Behind the scenes with Laamar, one of First Ave’s Best New Bands
by James Napoli
December 06, 2023
One morning in early July 2016, Geoffrey Lamar Wilson remembers waking up in his first-floor duplex apartment in the Wedge and reading about Philando Castile, a 32-year-old Black man who had been shot and killed by a police officer during a traffic stop in Falcon Heights the night before.
The news shook Wilson, who had just moved home to the Twin Cities after more than a decade of studying music and performing in New York.
“I had always thought of Minnesota as a friendly place.
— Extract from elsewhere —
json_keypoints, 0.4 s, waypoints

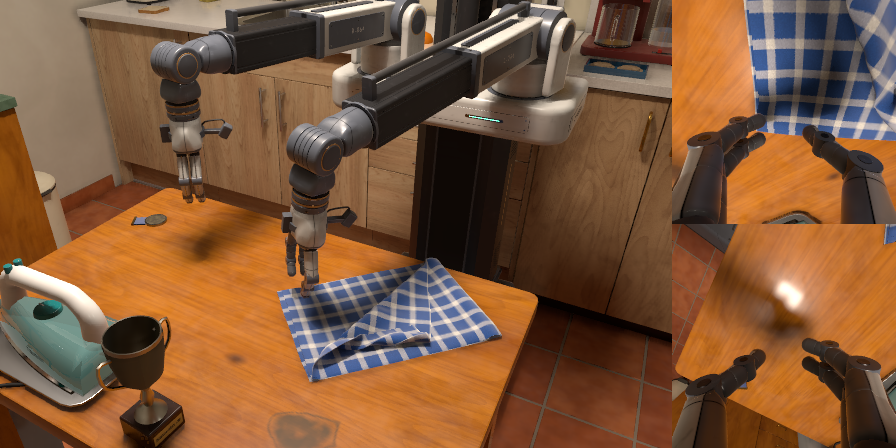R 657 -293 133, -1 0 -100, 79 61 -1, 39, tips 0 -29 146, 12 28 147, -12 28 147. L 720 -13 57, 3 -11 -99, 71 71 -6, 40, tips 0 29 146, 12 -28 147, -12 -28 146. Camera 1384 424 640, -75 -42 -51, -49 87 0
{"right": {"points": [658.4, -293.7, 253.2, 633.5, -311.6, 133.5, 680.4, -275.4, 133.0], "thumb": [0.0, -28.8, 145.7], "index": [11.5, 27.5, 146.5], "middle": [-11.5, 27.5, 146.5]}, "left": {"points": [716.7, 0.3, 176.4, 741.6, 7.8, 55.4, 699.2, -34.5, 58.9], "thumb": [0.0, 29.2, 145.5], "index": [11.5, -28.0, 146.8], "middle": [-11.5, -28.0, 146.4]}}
I hadn’t really thought of there being racist people here or this level of police violence. It was suddenly very visceral,” he recalls. “It made me think, how can you be a Black person, just navigating day-to-day life, if you can’t safely get pulled over? What more can you do to just be an average person and not get shot?”
Seven years later, it’s still hard for Geoffrey (pronounced JOFF-ree) Wilson to recount that day without tearing up. The moment became a major catalyst for him as a songwriter and musician.
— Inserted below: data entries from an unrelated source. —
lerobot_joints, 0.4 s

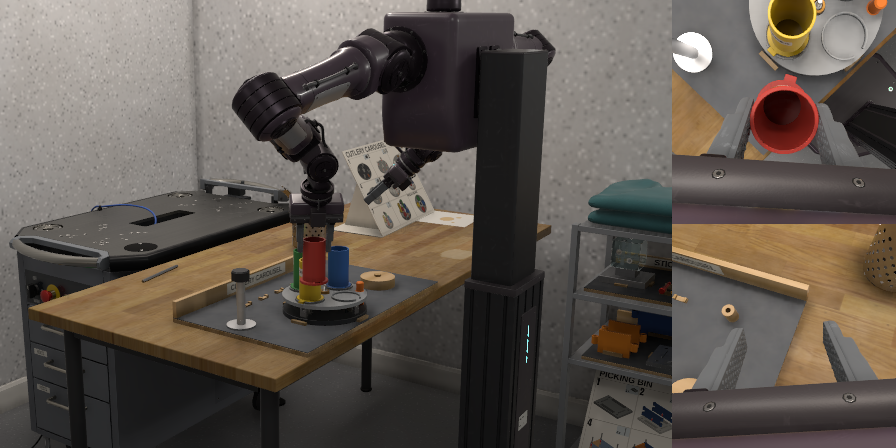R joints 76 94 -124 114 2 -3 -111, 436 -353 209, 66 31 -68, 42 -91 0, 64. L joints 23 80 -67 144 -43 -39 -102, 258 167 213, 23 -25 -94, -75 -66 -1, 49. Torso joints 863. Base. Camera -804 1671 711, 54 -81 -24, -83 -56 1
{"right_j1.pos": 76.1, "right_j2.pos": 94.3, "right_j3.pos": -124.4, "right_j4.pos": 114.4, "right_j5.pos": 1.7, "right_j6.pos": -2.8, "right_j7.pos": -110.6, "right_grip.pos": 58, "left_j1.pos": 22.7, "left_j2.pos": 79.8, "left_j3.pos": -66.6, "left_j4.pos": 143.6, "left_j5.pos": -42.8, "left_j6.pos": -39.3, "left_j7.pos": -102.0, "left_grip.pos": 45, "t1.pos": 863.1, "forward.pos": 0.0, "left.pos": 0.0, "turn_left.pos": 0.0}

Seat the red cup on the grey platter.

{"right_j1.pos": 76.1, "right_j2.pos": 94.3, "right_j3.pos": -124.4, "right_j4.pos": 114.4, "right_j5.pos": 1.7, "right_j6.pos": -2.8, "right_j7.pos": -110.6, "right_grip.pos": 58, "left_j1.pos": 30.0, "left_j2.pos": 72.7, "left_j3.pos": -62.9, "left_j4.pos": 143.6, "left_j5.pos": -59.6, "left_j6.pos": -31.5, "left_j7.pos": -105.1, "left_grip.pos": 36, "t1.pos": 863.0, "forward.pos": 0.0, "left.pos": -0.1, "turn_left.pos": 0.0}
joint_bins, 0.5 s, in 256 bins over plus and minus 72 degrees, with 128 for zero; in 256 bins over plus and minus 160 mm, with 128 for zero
“It sent a shock through my creative system,” he says, during a late-November conversation at his basement studio in North Minneapolis. “What is my place as an artist, to witness this moment, contribute to the conversation, document it, fight against it in some way?”
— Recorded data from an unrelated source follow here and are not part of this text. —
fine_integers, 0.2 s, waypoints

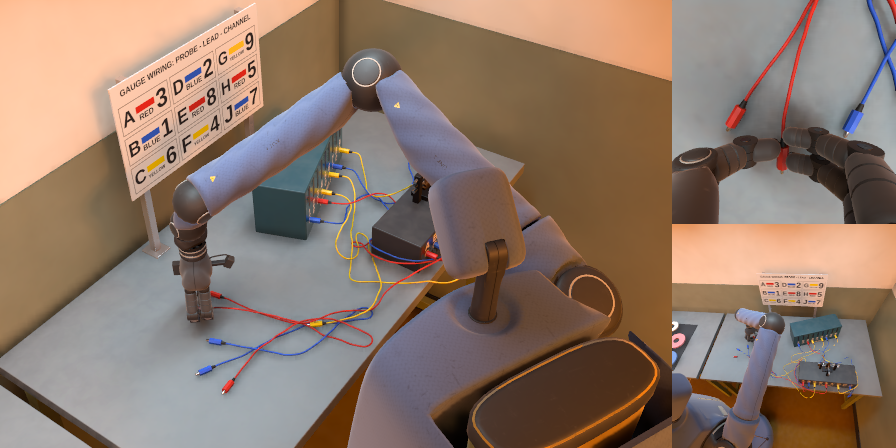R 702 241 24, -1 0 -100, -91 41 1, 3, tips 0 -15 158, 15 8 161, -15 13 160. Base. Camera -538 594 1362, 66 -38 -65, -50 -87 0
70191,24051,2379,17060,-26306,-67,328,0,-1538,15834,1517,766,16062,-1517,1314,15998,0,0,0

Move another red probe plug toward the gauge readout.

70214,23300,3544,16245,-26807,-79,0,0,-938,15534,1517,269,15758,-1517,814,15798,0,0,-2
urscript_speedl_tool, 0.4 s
Wilson wrote a song the next day. He continued to write, stashing away songs in little notebooks, small acts of remembrance and protest.
Then, the pandemic hit. The country faced a moment of racial reckoning in the aftermath of George Floyd’s murder. And, not long after, Wilson felt a calling to put together a band and record his songs.
Heavy songs, catchy tunes
Laamar’s debut EP was released on June 9, 2023. Recorded at Holly Hansen’s Salon Sonics Studio in Northeast Minneapolis, Flowers features Wilson on guitar and vocals, Steve Bosmans on guitar, James Taylor on drums, and Megan Mahoney on bass.
(Wilson had to rebrand the band’s name — adding an extra ‘A’ in Laamar — after discovering Apple Music had already reached an arbitrary quota of musicians named Lamar in their streaming catalog.)
The songs blend folk and Americana influences with the sounds of soul, R&B, and indie pop. Wilson’s lyrics grapple directly with issues of police violence, racial justice, and collective trauma.
On the day Flowers was released, Wilson posted to the band’s Instagram account: “These songs, like so many I write, come at the expense of needless tragedy, and rest on the shoulders black and brown bodies taken from us too soon.”
He continued: “While you won't hear their names spoken, know that the spirits of Philando Castile, Breonna Taylor, Jamar Clarke, Sandra Bland, Tamir Rice, Elijah McClain, Freddie Gray, Eric Garner, George Floyd, and so many more were heavy on my heart and mind as I wrote these songs. This is my humble contribution to the discourse, how I hope to honor them.”
The first single, “Home to My Baby,” centers on the harrowing tale of a traffic stop: “Flashing lights in the rearview, I'm getting pulled over / I'm so tired of being Black, and looking over my shoulder / I'm just trying to get home in one piece, to my baby tonight.”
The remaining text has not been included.